Дед был нотариусом и адвокатом, который отошел от дел, сколотив большое состояние, а теперь занимался исключительно земледелием для нужд усадьбы и для собственного удовольствия. Большинство земель было занято охотничьими угодьями, вообще же имение пришло в полный упадок, который лишь глазу горожанина представляется живописным. Разменяв восьмой десяток, он сам и его супруга полагали, что теперь им осталось только ждать конца, но ждали они его с радостным смирением, как и положено добродушным, беззаботным, правоверным католикам. Они даже успели приготовить себе склеп посреди сада, где собирались упокоиться, а теперь охотно всем его демонстрировали, как другие демонстрируют свою летнюю беседку. Собственно говоря, это была маленькая белая часовня, со всех сторон обсаженная цветами, за которыми ухаживали так заботливо, словно они были уже высажены в знак памяти.
Дом поражал великим множеством земных благ, и после полуголодного существования на Альстере здесь, напротив, перед ними стояла задача суметь отказаться от подобного обилия снеди, никого при этом не обидев. Фазаны, зайцы, косули здесь подавались к столу каждый день и мало-помалу превратились в сущее наказание.
— Это нам ниспослано за то, что мы роптали на манну небесную, а теперь мы, как возроптавшие дети Израиля, получаем перепелов, но они уже не лезут нам в глотку.
Покой, покой старости окружал их, старости без забот, без тревог, в доме, где слуг было не меньше, чем тех, кому они прислуживали. Старики, уже пережившие интересы, воззрения и страсти, были легки в обхождении, а от молодых, которым предоставили отдельные апартаменты, только и требовалось, чтобы они исправно являлись ко всем трапезам.
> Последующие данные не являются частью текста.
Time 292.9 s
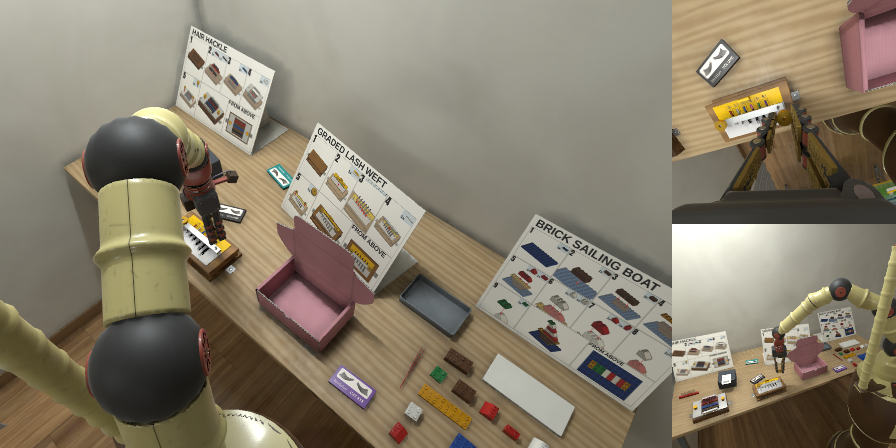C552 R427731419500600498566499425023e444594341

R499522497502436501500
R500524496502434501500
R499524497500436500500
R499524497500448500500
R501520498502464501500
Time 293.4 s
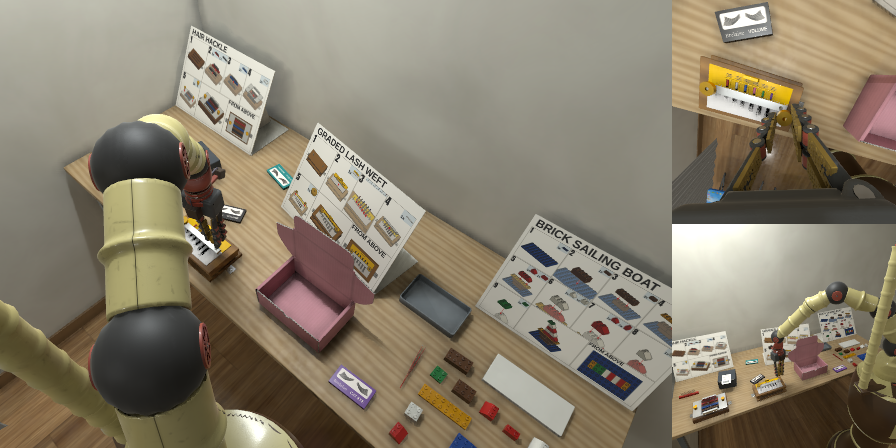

Молодая женщина с головой ушла в свое предстоящее материнство, была исполнена радости и надежды, разговаривала о том, кто еще не родился, и только с тем, кто еще не родился, разговаривала как с уже знакомым, была кроткая и женственная, была нежная и даже проявляла благодарность по отношению к мужу, чьи чувства оставались прежними, несмотря на ее изменившуюся фигуру и поблекшую красоту.
— Ах, как прекрасна жизнь! — говорила она.
— Прекрасна-то прекрасна, но надолго ли этого хватит?
— Молчи!
— Хорошо, я буду молчать. Но ты ведь знаешь, что счастье наказуемо!
Никто теперь не спрашивал его о том, что он делает. Напротив, он только и слышал: «Ничего не делай, тебе надо хорошенько отдохнуть после твоей дикой охоты». Поэтому он послал за своими книгами, несколько лет назад полученными от одного богатого знакомого, которому пришлось их оставить, когда он покидал страну.
И вот он занялся систематическими исследованиями, читал, делал пометки. Он ощутил прилив новой жизни, в нем проснулся глубокий интерес, и теперь, когда, прибегая к синтезу и анализу, он просматривал свои прежние гипотезы и выкладки, у него возникло твердое убеждение, что он все делает правильно и находится на верном пути. Это придало ему уверенности, он как бы получил оправдание своей деятельности, но, поскольку он не мог познакомить непосвященных с результатами исследований, его положение в доме стало каким-то неясным. Пусть принимают его заслуги на веру, все себя так и вели, покуда царил мир, но при первых же проявлениях антипатии он, совершенно беззащитный, был бы выставлен на посмеяние и обречен на жалость своих ближних.
Старик был весьма образованным человеком, и его интересовало все, что творится в доме. Однако, задавая вопросы, он получал лишь уклончивые ответы, хотя, будучи юристом, требовал ясности. Узнав же, чтб именно является темой исследований, он обрушил на них авторитет учебников. Чтобы положить конец этому бесполезному спору, его молодой собеседник не мешал ему считать себя правым, но старик раздражал его своими возражениями, он заговорил на высоких тонах и уже стал назойливым. Ну что ж, пусть будет так.
Нет так нет! — подумал про себя Аксель Б., и жена была ему очень благодарна за его уступчивость и восхищалась его самообладанием. Но ведь уже было сказано, что рано или поздно наступит разлад, и он действительно наступил.
Процесс, который шел в Копенгагене, стал известен и за пределами страны, так что в один прекрасный день к ним заявился судебный пристав из ближайшего города, с вызовом обвиняемого на допрос. Поскольку он с самого начала оспаривал право суда требовать от него, норвежского писателя, ответа перед датским правосудием за перевод своих произведений и, стало быть, считал этот процесс незаконным, как оно, собственно, и было на самом деле, он решил в суд не ходить. Старик же со своей стороны был твердо убежден, что Акселю надлежит явиться на слушание, наверное, потому, что не желал появления жандармов в своем доме.